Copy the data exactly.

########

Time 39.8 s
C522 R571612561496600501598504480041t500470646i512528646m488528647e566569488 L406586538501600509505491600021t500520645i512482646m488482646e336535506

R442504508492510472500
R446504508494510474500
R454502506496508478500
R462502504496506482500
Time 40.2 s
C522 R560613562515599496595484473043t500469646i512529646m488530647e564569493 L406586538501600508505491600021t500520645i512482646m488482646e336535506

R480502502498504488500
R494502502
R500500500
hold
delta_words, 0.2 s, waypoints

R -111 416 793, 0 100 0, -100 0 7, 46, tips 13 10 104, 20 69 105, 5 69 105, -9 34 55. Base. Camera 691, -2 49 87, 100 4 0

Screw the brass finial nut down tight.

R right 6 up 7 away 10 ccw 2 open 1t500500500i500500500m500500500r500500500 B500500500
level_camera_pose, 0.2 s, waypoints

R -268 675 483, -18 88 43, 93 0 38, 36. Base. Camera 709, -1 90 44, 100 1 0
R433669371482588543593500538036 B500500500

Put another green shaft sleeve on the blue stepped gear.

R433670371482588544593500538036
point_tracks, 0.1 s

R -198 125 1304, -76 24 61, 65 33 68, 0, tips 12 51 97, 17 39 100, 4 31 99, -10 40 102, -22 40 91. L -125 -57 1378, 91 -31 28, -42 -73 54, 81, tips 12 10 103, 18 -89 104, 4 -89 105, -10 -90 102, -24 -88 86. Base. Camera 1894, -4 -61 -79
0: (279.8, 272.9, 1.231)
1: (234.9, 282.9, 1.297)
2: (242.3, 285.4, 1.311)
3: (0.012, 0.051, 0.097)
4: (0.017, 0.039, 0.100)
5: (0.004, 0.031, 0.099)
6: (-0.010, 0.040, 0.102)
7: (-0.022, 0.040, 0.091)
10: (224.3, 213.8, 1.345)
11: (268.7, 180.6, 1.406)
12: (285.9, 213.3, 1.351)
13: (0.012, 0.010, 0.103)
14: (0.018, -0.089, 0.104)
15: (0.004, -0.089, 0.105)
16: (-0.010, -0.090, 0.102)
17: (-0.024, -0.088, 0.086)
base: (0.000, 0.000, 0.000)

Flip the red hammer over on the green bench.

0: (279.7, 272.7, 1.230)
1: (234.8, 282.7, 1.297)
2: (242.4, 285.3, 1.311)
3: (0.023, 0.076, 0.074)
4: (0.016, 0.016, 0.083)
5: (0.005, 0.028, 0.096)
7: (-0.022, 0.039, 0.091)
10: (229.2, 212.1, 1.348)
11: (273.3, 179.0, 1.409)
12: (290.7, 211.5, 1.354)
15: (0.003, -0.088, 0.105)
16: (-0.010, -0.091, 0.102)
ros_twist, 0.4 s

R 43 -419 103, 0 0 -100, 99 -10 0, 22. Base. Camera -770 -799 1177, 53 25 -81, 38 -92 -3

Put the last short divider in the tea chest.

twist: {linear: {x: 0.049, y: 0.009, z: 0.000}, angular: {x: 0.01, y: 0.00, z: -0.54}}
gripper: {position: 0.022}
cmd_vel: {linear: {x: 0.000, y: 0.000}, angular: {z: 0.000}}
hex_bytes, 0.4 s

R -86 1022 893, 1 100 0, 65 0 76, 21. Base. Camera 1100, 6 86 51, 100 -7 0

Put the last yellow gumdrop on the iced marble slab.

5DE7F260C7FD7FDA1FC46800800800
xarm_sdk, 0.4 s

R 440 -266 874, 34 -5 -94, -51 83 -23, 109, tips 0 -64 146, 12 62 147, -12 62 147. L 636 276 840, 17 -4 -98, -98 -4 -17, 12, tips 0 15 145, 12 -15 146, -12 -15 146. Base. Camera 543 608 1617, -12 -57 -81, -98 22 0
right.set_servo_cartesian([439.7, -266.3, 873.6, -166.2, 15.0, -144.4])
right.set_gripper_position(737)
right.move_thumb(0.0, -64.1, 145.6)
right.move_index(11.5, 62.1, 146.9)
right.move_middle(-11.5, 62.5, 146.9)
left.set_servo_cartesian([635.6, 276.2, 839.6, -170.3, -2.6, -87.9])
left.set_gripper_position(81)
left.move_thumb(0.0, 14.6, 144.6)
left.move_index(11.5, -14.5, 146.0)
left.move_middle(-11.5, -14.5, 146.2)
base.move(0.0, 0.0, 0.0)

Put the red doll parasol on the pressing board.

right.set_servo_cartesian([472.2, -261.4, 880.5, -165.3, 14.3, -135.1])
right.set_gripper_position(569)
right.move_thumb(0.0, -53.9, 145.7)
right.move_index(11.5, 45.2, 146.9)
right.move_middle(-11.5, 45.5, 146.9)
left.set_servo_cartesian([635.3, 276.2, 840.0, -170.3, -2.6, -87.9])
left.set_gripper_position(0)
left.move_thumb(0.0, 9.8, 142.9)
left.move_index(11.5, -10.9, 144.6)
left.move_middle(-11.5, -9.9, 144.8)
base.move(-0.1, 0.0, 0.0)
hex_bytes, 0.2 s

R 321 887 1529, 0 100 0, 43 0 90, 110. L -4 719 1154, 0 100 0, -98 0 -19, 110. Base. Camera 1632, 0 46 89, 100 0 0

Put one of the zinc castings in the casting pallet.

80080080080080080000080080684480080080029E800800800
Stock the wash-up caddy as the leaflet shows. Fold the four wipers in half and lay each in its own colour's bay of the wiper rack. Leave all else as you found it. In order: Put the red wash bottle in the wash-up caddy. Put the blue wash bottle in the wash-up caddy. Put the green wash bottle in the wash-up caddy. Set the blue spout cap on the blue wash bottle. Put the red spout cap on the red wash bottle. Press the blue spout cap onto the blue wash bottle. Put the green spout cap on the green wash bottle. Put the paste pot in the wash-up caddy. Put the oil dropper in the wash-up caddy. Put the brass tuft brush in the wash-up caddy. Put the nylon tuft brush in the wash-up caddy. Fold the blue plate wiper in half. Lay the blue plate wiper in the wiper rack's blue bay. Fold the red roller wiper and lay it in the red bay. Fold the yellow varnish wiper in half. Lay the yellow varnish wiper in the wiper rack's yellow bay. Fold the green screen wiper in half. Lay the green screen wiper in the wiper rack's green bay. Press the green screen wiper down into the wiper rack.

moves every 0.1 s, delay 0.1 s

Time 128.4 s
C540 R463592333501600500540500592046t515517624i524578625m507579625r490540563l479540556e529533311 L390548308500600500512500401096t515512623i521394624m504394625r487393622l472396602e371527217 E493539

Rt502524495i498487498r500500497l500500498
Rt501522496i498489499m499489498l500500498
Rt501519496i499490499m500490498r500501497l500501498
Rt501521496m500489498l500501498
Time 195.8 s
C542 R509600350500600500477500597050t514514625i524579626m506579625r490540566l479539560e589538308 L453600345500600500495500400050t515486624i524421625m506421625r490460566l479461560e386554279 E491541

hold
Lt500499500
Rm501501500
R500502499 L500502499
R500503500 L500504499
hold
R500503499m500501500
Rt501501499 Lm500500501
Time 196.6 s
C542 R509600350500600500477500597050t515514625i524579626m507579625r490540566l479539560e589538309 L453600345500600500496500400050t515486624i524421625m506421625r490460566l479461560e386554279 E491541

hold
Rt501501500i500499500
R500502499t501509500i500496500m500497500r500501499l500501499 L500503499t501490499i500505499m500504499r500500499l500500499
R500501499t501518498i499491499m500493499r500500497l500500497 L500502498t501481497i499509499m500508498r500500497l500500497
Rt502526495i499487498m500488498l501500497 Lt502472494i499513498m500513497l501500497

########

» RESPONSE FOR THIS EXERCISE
Time 39.8 s
C522 R571612561496600501598504480041t500470646i512528646m488528647e566569488 L406586538501600509505491600021t500520645i512482646m488482646e336535506

R442504508492510472500
R446504508494510474500
R454502506496508478500
R462502504496506482500
Time 40.2 s
C522 R560613562515599496595484473043t500469646i512529646m488530647e564569493 L406586538501600508505491600021t500520645i512482646m488482646e336535506

R480502502498504488500
R494502502
R500500500
hold
delta_words, 0.2 s, waypoints

R -111 416 793, 0 100 0, -100 0 7, 46, tips 13 10 104, 20 69 105, 5 69 105, -9 34 55. Base. Camera 691, -2 49 87, 100 4 0

Screw the brass finial nut down tight.

R right 6 up 7 away 10 ccw 2 open 1t500500500i500500500m500500500r500500500 B500500500
level_camera_pose, 0.2 s, waypoints

R -268 675 483, -18 88 43, 93 0 38, 36. Base. Camera 709, -1 90 44, 100 1 0
R433669371482588543593500538036 B500500500

Put another green shaft sleeve on the blue stepped gear.

R433670371482588544593500538036
point_tracks, 0.1 s

R -198 125 1304, -76 24 61, 65 33 68, 0, tips 12 51 97, 17 39 100, 4 31 99, -10 40 102, -22 40 91. L -125 -57 1378, 91 -31 28, -42 -73 54, 81, tips 12 10 103, 18 -89 104, 4 -89 105, -10 -90 102, -24 -88 86. Base. Camera 1894, -4 -61 -79
0: (279.8, 272.9, 1.231)
1: (234.9, 282.9, 1.297)
2: (242.3, 285.4, 1.311)
3: (0.012, 0.051, 0.097)
4: (0.017, 0.039, 0.100)
5: (0.004, 0.031, 0.099)
6: (-0.010, 0.040, 0.102)
7: (-0.022, 0.040, 0.091)
10: (224.3, 213.8, 1.345)
11: (268.7, 180.6, 1.406)
12: (285.9, 213.3, 1.351)
13: (0.012, 0.010, 0.103)
14: (0.018, -0.089, 0.104)
15: (0.004, -0.089, 0.105)
16: (-0.010, -0.090, 0.102)
17: (-0.024, -0.088, 0.086)
base: (0.000, 0.000, 0.000)

Flip the red hammer over on the green bench.

0: (279.7, 272.7, 1.230)
1: (234.8, 282.7, 1.297)
2: (242.4, 285.3, 1.311)
3: (0.023, 0.076, 0.074)
4: (0.016, 0.016, 0.083)
5: (0.005, 0.028, 0.096)
7: (-0.022, 0.039, 0.091)
10: (229.2, 212.1, 1.348)
11: (273.3, 179.0, 1.409)
12: (290.7, 211.5, 1.354)
15: (0.003, -0.088, 0.105)
16: (-0.010, -0.091, 0.102)
ros_twist, 0.4 s

R 43 -419 103, 0 0 -100, 99 -10 0, 22. Base. Camera -770 -799 1177, 53 25 -81, 38 -92 -3

Put the last short divider in the tea chest.

twist: {linear: {x: 0.049, y: 0.009, z: 0.000}, angular: {x: 0.01, y: 0.00, z: -0.54}}
gripper: {position: 0.022}
cmd_vel: {linear: {x: 0.000, y: 0.000}, angular: {z: 0.000}}
hex_bytes, 0.4 s

R -86 1022 893, 1 100 0, 65 0 76, 21. Base. Camera 1100, 6 86 51, 100 -7 0

Put the last yellow gumdrop on the iced marble slab.

5DE7F260C7FD7FDA1FC46800800800
xarm_sdk, 0.4 s

R 440 -266 874, 34 -5 -94, -51 83 -23, 109, tips 0 -64 146, 12 62 147, -12 62 147. L 636 276 840, 17 -4 -98, -98 -4 -17, 12, tips 0 15 145, 12 -15 146, -12 -15 146. Base. Camera 543 608 1617, -12 -57 -81, -98 22 0
right.set_servo_cartesian([439.7, -266.3, 873.6, -166.2, 15.0, -144.4])
right.set_gripper_position(737)
right.move_thumb(0.0, -64.1, 145.6)
right.move_index(11.5, 62.1, 146.9)
right.move_middle(-11.5, 62.5, 146.9)
left.set_servo_cartesian([635.6, 276.2, 839.6, -170.3, -2.6, -87.9])
left.set_gripper_position(81)
left.move_thumb(0.0, 14.6, 144.6)
left.move_index(11.5, -14.5, 146.0)
left.move_middle(-11.5, -14.5, 146.2)
base.move(0.0, 0.0, 0.0)

Put the red doll parasol on the pressing board.

right.set_servo_cartesian([472.2, -261.4, 880.5, -165.3, 14.3, -135.1])
right.set_gripper_position(569)
right.move_thumb(0.0, -53.9, 145.7)
right.move_index(11.5, 45.2, 146.9)
right.move_middle(-11.5, 45.5, 146.9)
left.set_servo_cartesian([635.3, 276.2, 840.0, -170.3, -2.6, -87.9])
left.set_gripper_position(0)
left.move_thumb(0.0, 9.8, 142.9)
left.move_index(11.5, -10.9, 144.6)
left.move_middle(-11.5, -9.9, 144.8)
base.move(-0.1, 0.0, 0.0)
hex_bytes, 0.2 s

R 321 887 1529, 0 100 0, 43 0 90, 110. L -4 719 1154, 0 100 0, -98 0 -19, 110. Base. Camera 1632, 0 46 89, 100 0 0

Put one of the zinc castings in the casting pallet.

80080080080080080000080080684480080080029E800800800
Stock the wash-up caddy as the leaflet shows. Fold the four wipers in half and lay each in its own colour's bay of the wiper rack. Leave all else as you found it. In order: Put the red wash bottle in the wash-up caddy. Put the blue wash bottle in the wash-up caddy. Put the green wash bottle in the wash-up caddy. Set the blue spout cap on the blue wash bottle. Put the red spout cap on the red wash bottle. Press the blue spout cap onto the blue wash bottle. Put the green spout cap on the green wash bottle. Put the paste pot in the wash-up caddy. Put the oil dropper in the wash-up caddy. Put the brass tuft brush in the wash-up caddy. Put the nylon tuft brush in the wash-up caddy. Fold the blue plate wiper in half. Lay the blue plate wiper in the wiper rack's blue bay. Fold the red roller wiper and lay it in the red bay. Fold the yellow varnish wiper in half. Lay the yellow varnish wiper in the wiper rack's yellow bay. Fold the green screen wiper in half. Lay the green screen wiper in the wiper rack's green bay. Press the green screen wiper down into the wiper rack.

moves every 0.1 s, delay 0.1 s

Time 128.4 s
C540 R463592333501600500540500592046t515517624i524578625m507579625r490540563l479540556e529533311 L390548308500600500512500401096t515512623i521394624m504394625r487393622l472396602e371527217 E493539

Rt502524495i498487498r500500497l500500498
Rt501522496i498489499m499489498l500500498
Rt501519496i499490499m500490498r500501497l500501498
Rt501521496m500489498l500501498
Time 195.8 s
C542 R509600350500600500477500597050t514514625i524579626m506579625r490540566l479539560e589538308 L453600345500600500495500400050t515486624i524421625m506421625r490460566l479461560e386554279 E491541

hold
Lt500499500
Rm501501500
R500502499 L500502499
R500503500 L500504499
hold
R500503499m500501500
Rt501501499 Lm500500501
Time 196.6 s
C542 R509600350500600500477500597050t515514625i524579626m507579625r490540566l479539560e589538309 L453600345500600500496500400050t515486624i524421625m506421625r490460566l479461560e386554279 E491541

hold
Rt501501500i500499500
R500502499t501509500i500496500m500497500r500501499l500501499 L500503499t501490499i500505499m500504499r500500499l500500499
R500501499t501518498i499491499m500493499r500500497l500500497 L500502498t501481497i499509499m500508498r500500497l500500497
Rt502526495i499487498m500488498l501500497 Lt502472494i499513498m500513497l501500497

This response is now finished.